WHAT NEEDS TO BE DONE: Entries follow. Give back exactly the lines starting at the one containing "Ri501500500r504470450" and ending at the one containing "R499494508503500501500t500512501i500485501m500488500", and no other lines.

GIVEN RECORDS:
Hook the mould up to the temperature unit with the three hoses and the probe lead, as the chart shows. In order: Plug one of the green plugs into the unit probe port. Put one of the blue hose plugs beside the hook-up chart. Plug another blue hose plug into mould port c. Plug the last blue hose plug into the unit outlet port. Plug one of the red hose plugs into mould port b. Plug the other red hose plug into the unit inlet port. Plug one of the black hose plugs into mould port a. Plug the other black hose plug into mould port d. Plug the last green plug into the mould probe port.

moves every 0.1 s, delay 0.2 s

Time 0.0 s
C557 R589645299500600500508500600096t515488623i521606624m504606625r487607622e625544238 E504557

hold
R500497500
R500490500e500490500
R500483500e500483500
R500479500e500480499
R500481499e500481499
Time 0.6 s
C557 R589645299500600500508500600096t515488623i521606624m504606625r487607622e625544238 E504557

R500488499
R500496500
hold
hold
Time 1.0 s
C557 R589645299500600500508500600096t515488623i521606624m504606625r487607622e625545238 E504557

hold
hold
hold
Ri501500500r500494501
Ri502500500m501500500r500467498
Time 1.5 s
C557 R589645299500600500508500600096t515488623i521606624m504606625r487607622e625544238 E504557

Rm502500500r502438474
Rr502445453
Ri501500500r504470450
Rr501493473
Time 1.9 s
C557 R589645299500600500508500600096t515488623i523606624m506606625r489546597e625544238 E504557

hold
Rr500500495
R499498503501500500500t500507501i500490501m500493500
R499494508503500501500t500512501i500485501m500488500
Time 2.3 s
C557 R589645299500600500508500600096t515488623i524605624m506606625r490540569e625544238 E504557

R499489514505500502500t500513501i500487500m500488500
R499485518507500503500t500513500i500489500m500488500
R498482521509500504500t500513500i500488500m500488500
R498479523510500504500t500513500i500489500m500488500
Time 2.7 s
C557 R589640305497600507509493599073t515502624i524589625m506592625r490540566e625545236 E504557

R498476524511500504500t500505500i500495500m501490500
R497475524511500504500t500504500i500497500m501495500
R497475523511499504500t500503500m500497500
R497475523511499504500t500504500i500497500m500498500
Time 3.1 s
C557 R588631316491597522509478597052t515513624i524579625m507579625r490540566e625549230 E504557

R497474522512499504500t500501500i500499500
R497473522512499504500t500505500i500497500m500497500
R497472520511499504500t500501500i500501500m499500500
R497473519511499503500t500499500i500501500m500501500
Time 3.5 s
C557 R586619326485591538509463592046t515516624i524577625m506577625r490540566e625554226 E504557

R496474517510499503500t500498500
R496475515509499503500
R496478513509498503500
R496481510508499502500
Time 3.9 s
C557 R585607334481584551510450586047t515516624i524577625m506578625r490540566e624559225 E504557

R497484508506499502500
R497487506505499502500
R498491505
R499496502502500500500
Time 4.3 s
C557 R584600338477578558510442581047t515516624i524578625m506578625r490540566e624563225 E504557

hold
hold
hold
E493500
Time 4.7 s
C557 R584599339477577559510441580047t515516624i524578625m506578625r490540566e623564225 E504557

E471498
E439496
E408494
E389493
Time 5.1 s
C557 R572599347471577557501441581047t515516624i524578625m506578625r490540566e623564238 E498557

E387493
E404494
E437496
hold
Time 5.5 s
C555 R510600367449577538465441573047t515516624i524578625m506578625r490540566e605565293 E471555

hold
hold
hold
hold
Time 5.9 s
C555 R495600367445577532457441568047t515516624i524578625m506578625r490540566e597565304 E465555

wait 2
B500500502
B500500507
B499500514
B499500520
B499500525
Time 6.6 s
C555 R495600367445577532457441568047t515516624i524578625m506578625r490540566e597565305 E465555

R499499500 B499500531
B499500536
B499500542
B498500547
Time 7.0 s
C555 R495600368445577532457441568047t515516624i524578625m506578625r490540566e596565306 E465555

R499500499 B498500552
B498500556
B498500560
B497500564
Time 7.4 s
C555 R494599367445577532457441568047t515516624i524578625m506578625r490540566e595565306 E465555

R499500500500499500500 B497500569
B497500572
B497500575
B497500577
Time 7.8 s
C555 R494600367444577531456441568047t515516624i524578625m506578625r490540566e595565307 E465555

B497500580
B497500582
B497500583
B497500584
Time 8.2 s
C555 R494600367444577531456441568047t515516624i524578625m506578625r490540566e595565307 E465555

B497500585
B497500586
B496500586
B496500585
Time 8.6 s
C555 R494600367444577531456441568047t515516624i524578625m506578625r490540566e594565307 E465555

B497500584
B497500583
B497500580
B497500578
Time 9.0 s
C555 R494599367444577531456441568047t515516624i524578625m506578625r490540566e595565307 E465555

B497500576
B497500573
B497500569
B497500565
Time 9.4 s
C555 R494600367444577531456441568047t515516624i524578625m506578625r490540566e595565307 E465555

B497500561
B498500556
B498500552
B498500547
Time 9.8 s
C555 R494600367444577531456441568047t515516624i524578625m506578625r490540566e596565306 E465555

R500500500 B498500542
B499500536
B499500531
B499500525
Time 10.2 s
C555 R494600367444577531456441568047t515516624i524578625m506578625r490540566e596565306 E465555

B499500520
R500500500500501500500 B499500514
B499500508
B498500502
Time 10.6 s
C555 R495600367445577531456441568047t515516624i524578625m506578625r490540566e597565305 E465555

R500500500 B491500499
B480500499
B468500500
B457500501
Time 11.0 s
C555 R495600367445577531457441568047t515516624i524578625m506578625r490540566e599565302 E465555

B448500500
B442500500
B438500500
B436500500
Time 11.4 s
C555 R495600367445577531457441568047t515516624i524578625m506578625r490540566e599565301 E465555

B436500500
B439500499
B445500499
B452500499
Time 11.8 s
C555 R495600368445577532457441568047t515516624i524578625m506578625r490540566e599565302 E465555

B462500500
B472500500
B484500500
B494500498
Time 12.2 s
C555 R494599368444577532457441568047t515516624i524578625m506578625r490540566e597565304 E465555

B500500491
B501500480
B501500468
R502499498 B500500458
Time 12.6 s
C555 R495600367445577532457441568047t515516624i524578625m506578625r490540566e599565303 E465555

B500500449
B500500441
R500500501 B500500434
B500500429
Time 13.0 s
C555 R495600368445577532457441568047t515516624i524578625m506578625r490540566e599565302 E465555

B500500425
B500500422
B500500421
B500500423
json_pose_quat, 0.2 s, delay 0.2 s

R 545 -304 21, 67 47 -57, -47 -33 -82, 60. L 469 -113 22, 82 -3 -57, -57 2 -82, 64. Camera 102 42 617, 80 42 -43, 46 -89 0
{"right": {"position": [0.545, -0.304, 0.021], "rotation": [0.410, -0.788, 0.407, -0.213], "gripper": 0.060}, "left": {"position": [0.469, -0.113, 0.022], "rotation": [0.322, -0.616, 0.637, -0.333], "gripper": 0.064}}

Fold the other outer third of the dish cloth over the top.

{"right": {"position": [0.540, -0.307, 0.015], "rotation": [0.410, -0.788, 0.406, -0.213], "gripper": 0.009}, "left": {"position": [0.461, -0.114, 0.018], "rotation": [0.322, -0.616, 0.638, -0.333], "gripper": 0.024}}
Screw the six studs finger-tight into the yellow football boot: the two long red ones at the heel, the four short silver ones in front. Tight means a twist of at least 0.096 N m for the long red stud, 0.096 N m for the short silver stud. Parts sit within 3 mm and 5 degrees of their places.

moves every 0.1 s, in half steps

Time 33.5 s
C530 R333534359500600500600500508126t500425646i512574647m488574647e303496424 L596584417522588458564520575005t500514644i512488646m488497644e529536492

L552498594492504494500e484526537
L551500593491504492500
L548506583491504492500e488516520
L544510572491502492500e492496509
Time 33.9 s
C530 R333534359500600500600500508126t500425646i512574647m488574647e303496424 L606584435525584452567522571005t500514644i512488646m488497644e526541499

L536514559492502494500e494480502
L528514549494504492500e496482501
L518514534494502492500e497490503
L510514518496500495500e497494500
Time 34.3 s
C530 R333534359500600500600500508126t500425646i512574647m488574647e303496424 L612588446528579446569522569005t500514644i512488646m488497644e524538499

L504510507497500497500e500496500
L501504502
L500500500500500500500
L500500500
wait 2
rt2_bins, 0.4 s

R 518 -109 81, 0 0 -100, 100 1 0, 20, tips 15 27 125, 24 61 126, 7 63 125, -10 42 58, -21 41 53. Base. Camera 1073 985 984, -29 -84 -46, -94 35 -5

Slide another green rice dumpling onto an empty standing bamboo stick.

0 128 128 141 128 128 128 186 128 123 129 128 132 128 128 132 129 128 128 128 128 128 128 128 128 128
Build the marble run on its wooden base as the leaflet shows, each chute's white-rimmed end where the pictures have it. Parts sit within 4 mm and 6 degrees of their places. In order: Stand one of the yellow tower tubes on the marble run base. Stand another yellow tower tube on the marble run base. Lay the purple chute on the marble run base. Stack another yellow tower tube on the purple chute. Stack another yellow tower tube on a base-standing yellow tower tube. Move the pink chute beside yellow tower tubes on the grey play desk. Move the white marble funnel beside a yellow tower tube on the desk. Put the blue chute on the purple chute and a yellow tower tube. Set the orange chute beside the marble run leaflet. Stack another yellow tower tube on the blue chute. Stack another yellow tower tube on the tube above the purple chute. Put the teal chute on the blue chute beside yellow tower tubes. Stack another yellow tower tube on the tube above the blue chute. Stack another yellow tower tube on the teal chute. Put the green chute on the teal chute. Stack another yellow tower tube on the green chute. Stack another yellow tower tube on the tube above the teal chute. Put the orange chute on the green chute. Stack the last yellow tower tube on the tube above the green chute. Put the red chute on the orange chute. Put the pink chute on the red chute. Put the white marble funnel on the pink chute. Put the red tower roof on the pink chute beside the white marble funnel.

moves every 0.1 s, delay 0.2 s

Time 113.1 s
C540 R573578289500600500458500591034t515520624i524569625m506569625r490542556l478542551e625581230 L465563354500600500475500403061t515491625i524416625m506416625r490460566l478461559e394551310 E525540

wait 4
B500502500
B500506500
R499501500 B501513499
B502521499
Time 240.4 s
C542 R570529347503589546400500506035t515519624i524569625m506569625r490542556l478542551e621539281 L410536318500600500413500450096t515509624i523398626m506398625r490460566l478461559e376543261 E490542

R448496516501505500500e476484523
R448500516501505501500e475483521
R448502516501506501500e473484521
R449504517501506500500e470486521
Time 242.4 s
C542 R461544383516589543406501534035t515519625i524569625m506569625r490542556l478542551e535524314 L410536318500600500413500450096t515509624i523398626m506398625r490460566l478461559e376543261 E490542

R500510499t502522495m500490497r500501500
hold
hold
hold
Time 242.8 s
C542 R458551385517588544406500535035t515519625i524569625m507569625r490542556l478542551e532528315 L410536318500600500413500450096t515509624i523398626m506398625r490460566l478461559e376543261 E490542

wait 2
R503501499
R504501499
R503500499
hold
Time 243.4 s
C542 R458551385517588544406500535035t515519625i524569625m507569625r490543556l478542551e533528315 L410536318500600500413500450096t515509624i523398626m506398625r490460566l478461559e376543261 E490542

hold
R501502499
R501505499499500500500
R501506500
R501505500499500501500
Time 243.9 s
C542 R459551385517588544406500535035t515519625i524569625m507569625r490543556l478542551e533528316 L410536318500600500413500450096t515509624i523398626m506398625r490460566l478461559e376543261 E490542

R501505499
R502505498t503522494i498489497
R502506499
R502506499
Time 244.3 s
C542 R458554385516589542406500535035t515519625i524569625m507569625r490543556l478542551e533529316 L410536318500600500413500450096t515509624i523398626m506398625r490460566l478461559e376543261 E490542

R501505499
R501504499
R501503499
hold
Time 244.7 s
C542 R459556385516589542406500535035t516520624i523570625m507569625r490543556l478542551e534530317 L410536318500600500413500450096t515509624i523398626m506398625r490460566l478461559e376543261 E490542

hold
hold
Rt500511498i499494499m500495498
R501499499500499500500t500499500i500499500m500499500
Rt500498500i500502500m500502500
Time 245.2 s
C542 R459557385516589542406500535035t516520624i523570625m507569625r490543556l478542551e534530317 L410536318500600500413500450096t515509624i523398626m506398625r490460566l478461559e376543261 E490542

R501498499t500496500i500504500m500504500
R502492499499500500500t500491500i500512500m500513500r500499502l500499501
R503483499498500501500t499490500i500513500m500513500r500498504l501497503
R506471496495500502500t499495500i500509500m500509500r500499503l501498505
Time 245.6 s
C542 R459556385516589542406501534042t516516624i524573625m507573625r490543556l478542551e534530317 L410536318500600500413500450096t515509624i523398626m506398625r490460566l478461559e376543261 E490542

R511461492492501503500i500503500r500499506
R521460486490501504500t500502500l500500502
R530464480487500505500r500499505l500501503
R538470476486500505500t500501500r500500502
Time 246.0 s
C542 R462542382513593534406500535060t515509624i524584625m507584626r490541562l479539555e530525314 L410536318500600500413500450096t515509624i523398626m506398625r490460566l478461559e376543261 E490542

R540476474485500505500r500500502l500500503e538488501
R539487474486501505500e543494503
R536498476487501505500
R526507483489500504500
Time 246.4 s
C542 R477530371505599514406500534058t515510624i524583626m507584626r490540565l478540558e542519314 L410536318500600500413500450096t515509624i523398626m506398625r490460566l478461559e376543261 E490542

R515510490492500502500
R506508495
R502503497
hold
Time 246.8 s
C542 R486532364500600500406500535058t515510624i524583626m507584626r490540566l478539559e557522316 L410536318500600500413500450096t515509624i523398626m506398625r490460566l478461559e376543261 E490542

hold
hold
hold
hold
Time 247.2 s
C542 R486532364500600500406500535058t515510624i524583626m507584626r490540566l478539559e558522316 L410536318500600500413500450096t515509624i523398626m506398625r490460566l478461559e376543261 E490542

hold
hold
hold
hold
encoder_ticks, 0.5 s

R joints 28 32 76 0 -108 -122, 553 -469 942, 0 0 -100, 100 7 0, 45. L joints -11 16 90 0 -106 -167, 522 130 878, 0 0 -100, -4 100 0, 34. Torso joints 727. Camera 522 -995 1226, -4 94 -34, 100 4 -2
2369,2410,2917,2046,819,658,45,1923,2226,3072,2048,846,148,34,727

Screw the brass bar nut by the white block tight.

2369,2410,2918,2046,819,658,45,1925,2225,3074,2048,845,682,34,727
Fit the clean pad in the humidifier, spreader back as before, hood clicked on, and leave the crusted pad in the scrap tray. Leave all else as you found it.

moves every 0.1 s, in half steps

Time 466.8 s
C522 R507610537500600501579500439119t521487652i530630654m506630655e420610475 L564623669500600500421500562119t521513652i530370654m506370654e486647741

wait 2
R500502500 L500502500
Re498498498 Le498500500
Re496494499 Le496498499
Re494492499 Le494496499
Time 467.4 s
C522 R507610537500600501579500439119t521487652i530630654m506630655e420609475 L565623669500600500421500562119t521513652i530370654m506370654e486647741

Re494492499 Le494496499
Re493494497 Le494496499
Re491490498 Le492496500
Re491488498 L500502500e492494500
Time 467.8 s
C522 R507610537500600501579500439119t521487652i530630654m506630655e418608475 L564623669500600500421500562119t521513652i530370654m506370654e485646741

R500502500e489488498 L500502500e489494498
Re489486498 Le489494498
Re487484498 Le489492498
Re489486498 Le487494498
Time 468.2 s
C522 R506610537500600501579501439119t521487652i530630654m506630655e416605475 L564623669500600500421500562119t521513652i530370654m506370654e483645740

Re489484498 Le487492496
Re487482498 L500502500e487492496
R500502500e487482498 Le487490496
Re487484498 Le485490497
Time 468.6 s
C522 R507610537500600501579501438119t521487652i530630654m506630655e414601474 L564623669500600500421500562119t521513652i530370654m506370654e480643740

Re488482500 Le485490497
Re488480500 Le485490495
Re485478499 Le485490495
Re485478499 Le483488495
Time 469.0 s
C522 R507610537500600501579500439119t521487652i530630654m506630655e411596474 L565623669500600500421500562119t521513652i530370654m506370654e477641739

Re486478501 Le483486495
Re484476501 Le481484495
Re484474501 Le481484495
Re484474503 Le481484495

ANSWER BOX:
Ri501500500r504470450
Rr501493473
Time 1.9 s
C557 R589645299500600500508500600096t515488623i523606624m506606625r489546597e625544238 E504557

hold
Rr500500495
R499498503501500500500t500507501i500490501m500493500
R499494508503500501500t500512501i500485501m500488500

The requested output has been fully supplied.